With each new person added to the small mob, I try to chip in at the conversation with little witticisms to make my presence known. Everyone totally saw that I was here first, anyway. Again, it's no use. My fruitless desperation slowly gives way to the imminent circle that begins to form and tighten. I start to feel constricted on both sides. My arms are pressed against my sides, and the intense wave of body head shoots my temperature through the ceiling. Voices bounce and reflect back and forth across the walls of the circle, pounding at my small body and beating it backwards, until finally, here I am in my usual position, standing behind the little crack between Mike and Steve.
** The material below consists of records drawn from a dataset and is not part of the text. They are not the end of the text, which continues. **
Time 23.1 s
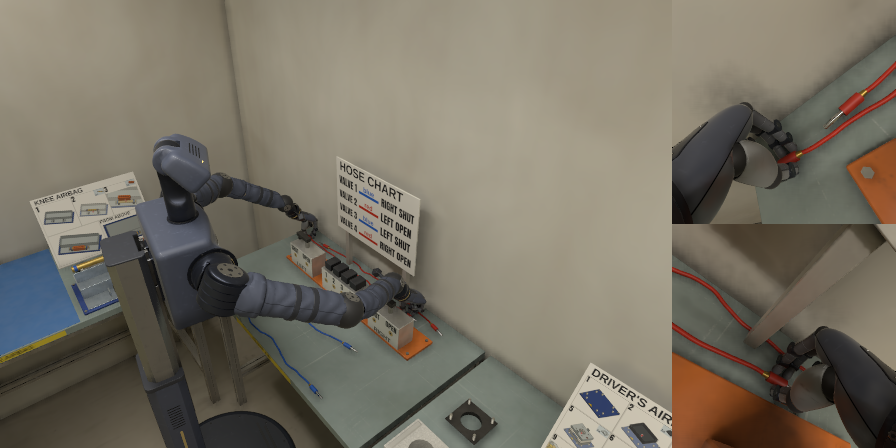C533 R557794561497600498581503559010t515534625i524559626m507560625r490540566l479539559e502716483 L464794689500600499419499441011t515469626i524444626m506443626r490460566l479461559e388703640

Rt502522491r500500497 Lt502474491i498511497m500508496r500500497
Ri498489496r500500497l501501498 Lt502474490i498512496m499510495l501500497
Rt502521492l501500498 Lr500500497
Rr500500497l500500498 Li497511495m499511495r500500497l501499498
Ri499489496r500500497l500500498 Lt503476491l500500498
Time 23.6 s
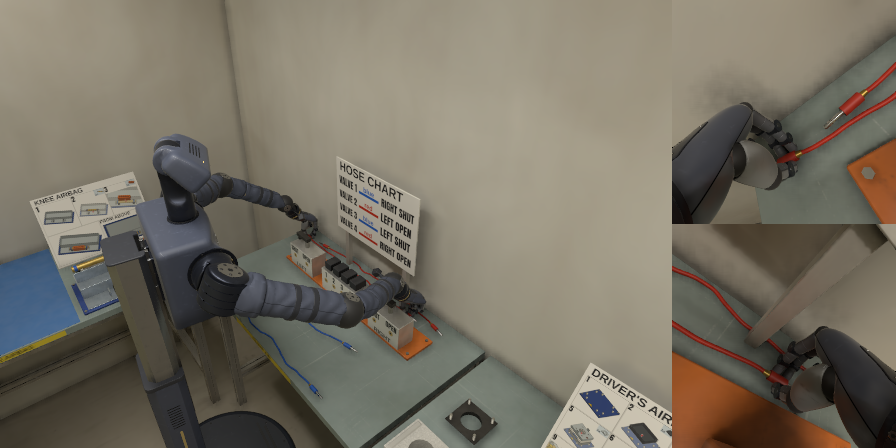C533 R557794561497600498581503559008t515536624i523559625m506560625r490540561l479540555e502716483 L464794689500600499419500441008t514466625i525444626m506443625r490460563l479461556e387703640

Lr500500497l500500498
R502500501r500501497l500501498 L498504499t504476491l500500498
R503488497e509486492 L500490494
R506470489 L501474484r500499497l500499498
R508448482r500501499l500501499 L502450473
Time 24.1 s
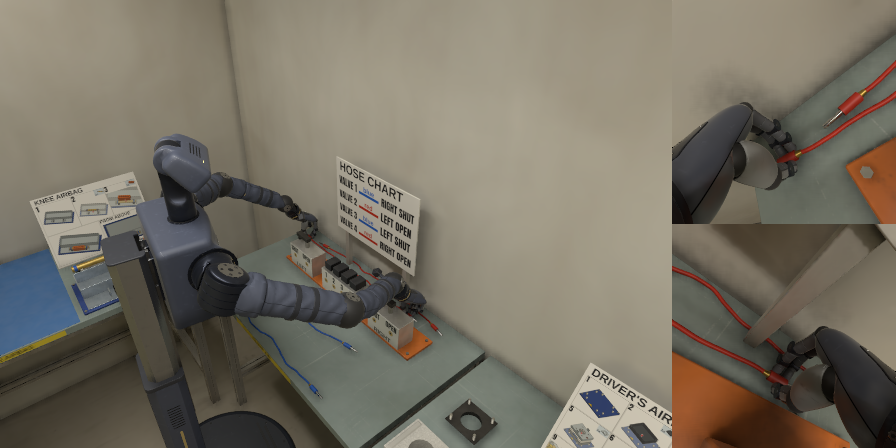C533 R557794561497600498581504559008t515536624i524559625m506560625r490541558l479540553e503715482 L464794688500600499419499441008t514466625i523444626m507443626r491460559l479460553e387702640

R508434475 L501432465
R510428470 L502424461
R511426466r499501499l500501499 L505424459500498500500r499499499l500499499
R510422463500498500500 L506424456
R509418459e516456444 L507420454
Steve isn't that tall, so I can sort of crane my neck over his shoulder and peer in at the ensuing fun that seems to be going on in a world outside my own. I have fallen. My ego, once stroked, has been reduced to fluttering each time I succeed in eye contact with someone from The Group. I don't quite make out everything they're saying, because the music's kind of loud in here, but I don't really dislike Katy Perry, anyway. Whenever Mike or Steve talk, though, I hear their words easily, and I feel vicariously as if I'm a part of their words, as if in some small way, my presence has some bearing on the wind of influence that blows into them from behind. My acquaintance looks at me from across the way, and I yearn for some kind of acknowledgment, some hint that he knows things were simpler once, more beautiful. There is no spark in his eyes, though, and I can only guess that he's already forgotten my name. I shrink back, hesitantly, and I make one meek and final push toward the circle, but there's no give between Mike and Steve. The Group has everyone it needs. And I am alone. I remember the joke I told just five minutes prior, and I chuckle quietly to myself. Yes, it was a good one. I tell it again in my head. Yes, very good.